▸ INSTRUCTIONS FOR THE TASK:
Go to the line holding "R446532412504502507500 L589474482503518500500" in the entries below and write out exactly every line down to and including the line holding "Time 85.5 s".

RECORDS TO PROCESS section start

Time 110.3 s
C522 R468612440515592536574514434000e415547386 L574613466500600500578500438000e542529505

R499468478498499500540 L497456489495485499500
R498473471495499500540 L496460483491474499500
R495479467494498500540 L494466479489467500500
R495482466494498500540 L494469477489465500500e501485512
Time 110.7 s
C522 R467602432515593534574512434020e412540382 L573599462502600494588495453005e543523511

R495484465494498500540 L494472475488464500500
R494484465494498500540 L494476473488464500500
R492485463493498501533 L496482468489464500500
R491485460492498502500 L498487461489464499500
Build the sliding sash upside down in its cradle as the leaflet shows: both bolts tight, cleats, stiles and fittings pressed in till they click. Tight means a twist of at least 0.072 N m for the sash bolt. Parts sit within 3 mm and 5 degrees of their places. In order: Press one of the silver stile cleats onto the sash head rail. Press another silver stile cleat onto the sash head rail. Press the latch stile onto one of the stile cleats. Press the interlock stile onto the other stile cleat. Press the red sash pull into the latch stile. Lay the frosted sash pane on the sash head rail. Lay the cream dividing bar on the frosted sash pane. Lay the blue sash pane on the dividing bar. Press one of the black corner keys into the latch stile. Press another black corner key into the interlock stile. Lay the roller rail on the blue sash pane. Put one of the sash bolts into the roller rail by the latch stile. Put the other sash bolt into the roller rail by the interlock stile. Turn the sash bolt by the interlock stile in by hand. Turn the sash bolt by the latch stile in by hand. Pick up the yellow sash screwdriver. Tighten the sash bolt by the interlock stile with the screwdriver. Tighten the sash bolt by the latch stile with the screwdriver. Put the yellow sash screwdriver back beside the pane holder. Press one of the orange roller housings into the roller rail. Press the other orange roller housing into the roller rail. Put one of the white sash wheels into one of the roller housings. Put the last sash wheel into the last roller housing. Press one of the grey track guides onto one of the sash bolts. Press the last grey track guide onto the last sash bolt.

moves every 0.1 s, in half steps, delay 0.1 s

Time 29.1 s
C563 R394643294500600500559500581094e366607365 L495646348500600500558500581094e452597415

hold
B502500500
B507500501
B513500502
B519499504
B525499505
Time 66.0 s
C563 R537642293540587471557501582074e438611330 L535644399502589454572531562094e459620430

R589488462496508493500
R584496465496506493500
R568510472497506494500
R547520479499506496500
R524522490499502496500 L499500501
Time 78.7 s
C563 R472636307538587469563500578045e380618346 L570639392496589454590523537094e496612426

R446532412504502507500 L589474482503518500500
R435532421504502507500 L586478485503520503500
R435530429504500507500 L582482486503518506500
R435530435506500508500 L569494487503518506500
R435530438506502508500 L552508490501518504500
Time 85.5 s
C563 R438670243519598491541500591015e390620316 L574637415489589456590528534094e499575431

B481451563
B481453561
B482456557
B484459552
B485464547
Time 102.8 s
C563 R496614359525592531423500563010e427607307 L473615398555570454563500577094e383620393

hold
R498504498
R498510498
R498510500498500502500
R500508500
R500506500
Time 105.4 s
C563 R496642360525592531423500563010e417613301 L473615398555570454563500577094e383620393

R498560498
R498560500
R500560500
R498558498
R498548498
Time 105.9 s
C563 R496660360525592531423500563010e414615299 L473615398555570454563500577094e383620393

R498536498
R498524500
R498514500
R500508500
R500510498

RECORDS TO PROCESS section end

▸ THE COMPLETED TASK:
R446532412504502507500 L589474482503518500500
R435532421504502507500 L586478485503520503500
R435530429504500507500 L582482486503518506500
R435530435506500508500 L569494487503518506500
R435530438506502508500 L552508490501518504500
Time 85.5 s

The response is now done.